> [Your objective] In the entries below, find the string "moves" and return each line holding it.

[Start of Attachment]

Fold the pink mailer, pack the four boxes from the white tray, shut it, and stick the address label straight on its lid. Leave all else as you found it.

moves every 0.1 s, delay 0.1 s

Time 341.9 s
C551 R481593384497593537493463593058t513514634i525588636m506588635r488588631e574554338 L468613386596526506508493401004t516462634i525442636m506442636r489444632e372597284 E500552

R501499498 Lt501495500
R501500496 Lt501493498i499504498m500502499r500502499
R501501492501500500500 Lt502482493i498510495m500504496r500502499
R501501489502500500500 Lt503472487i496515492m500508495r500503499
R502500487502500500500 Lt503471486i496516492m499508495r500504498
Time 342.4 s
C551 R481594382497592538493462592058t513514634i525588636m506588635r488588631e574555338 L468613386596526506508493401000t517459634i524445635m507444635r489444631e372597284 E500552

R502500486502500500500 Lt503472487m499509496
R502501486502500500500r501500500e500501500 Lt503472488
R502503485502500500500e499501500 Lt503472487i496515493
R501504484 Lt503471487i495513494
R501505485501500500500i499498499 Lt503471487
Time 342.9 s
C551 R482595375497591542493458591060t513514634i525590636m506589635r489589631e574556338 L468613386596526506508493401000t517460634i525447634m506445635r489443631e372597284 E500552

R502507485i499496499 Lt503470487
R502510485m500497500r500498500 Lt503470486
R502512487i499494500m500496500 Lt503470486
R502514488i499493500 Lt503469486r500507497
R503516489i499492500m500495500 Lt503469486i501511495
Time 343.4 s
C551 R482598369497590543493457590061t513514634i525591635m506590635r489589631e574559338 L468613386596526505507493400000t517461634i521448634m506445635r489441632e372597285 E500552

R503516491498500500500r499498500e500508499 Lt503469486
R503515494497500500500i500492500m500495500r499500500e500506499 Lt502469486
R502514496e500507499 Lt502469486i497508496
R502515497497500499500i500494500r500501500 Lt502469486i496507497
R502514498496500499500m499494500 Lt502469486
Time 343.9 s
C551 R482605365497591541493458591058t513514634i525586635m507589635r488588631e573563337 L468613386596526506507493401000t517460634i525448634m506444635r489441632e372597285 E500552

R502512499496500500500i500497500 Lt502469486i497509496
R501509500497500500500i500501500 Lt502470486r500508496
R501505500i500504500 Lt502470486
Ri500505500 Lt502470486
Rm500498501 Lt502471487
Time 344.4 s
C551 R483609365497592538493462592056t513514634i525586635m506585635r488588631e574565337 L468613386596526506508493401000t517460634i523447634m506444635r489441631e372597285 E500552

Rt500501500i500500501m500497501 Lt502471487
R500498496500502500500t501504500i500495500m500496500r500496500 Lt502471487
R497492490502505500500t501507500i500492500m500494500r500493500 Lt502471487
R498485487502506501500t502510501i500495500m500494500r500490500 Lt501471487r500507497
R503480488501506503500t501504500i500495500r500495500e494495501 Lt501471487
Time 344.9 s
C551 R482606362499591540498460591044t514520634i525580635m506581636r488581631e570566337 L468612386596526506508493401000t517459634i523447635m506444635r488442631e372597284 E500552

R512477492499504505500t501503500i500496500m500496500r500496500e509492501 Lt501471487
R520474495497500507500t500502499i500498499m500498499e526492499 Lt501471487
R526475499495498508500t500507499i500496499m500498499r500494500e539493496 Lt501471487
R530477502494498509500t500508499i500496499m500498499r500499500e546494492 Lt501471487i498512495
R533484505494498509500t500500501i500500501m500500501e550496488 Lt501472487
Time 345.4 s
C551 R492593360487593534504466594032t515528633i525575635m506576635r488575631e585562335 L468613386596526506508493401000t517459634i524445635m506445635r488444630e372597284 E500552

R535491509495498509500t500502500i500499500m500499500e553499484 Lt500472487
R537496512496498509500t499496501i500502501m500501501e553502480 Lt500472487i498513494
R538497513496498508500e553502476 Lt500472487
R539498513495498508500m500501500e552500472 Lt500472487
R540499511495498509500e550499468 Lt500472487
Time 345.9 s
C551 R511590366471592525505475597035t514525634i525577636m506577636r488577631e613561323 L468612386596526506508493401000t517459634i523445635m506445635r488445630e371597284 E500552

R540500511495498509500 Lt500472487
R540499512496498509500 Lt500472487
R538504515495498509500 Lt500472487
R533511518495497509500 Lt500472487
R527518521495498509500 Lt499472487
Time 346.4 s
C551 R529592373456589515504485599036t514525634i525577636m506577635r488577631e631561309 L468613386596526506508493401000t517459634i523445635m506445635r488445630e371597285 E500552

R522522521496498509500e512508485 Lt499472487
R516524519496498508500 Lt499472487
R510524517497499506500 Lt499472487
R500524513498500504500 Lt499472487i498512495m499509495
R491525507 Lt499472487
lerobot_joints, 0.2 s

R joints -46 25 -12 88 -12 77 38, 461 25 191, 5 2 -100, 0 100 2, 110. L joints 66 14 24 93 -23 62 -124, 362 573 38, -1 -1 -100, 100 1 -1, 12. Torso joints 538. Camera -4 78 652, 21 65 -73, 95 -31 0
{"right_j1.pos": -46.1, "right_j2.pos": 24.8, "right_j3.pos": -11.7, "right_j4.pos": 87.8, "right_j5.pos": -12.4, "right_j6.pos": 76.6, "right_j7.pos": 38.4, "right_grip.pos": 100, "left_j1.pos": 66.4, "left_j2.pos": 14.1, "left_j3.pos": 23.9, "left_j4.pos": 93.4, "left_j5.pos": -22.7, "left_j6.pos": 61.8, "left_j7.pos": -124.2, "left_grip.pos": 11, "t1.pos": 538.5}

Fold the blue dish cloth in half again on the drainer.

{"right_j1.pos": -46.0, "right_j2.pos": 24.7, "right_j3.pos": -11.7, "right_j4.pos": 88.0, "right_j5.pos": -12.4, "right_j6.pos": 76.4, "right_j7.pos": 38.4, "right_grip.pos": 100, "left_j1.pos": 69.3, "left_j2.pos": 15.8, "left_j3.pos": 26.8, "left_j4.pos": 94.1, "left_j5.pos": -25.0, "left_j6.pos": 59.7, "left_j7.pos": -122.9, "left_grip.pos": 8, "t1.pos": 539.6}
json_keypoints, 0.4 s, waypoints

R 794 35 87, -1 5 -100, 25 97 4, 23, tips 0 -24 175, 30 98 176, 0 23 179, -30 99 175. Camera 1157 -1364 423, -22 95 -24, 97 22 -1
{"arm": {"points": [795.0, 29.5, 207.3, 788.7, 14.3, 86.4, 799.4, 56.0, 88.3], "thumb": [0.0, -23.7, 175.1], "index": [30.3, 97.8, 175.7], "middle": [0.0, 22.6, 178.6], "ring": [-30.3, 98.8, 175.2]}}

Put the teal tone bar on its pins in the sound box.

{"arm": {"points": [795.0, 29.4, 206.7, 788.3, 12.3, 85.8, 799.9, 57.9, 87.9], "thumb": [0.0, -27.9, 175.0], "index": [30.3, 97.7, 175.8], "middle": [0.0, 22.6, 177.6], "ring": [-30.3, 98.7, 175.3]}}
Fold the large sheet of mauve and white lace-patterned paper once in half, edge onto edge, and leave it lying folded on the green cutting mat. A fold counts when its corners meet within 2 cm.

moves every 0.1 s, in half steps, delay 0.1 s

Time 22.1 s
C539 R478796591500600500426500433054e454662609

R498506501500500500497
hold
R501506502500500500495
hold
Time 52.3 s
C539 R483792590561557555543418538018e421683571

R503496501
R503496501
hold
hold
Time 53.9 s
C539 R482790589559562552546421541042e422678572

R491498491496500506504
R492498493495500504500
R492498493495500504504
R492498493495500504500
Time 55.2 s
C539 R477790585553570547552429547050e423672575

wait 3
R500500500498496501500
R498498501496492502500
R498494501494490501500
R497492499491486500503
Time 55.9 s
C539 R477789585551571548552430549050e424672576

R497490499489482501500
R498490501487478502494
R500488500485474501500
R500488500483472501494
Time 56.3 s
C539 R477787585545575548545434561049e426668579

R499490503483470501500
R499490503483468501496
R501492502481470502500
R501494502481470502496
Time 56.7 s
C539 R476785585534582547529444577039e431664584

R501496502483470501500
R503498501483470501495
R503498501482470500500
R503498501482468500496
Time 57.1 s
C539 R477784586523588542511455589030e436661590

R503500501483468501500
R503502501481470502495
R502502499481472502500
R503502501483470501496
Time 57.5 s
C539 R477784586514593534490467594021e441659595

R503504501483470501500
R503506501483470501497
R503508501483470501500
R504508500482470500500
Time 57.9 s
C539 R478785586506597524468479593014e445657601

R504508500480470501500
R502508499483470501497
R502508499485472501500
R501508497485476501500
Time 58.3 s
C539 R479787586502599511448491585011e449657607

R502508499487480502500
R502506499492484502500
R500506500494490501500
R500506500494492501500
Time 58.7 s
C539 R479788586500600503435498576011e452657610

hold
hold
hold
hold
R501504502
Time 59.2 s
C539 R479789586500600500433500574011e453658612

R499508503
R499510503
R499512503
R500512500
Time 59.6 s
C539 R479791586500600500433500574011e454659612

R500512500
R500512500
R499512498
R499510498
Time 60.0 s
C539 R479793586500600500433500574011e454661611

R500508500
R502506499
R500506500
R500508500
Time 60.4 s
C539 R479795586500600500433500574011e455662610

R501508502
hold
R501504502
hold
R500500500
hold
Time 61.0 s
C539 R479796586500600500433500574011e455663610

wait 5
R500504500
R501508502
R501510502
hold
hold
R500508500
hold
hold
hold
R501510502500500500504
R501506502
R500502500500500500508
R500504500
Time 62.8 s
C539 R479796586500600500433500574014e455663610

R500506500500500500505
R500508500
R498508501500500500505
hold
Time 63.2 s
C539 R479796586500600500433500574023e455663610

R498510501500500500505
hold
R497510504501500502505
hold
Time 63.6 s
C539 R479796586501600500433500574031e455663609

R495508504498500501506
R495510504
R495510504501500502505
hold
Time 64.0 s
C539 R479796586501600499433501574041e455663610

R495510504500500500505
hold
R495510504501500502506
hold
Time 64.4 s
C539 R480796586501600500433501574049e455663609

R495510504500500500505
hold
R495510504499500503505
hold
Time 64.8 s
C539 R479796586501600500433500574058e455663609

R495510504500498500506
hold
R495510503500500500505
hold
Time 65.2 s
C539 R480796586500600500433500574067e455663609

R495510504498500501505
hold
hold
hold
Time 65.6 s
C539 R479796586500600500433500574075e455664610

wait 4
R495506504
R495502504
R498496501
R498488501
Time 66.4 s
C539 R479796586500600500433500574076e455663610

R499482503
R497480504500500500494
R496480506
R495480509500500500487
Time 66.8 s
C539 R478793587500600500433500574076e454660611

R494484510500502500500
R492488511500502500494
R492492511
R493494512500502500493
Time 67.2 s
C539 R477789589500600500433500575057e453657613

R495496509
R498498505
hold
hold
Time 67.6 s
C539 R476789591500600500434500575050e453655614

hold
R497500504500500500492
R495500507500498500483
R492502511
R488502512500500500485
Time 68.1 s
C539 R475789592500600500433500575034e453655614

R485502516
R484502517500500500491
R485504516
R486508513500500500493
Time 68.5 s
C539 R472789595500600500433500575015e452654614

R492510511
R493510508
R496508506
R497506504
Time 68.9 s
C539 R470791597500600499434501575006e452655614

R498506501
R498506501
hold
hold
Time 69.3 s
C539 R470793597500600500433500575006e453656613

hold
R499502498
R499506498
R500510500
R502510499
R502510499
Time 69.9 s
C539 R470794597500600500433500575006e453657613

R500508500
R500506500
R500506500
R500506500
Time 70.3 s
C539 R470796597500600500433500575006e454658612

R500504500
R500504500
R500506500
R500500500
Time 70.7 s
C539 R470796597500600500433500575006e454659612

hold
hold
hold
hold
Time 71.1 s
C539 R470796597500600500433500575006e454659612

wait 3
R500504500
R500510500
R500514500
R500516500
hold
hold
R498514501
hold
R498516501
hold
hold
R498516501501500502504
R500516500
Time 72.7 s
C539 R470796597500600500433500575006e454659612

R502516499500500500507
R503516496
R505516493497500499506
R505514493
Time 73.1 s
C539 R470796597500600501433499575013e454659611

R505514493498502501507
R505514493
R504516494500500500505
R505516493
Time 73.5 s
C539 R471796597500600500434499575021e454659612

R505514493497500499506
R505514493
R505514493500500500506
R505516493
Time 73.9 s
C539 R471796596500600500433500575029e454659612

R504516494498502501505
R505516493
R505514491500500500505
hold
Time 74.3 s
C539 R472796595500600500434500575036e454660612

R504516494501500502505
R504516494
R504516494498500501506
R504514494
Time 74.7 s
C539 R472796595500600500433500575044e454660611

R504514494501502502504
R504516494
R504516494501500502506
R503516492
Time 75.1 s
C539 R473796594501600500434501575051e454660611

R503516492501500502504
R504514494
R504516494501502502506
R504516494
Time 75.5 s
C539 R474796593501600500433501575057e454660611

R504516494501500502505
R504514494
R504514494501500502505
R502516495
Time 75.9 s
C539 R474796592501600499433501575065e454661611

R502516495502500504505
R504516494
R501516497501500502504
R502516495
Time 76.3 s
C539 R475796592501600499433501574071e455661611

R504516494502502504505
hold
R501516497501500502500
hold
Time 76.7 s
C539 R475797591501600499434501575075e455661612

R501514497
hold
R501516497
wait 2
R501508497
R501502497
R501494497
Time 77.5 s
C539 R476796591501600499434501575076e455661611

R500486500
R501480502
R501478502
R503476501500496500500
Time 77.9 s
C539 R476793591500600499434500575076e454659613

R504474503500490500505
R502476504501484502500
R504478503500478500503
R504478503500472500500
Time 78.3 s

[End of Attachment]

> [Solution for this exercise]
moves every 0.1 s, delay 0.1 s
moves every 0.1 s, in half steps, delay 0.1 s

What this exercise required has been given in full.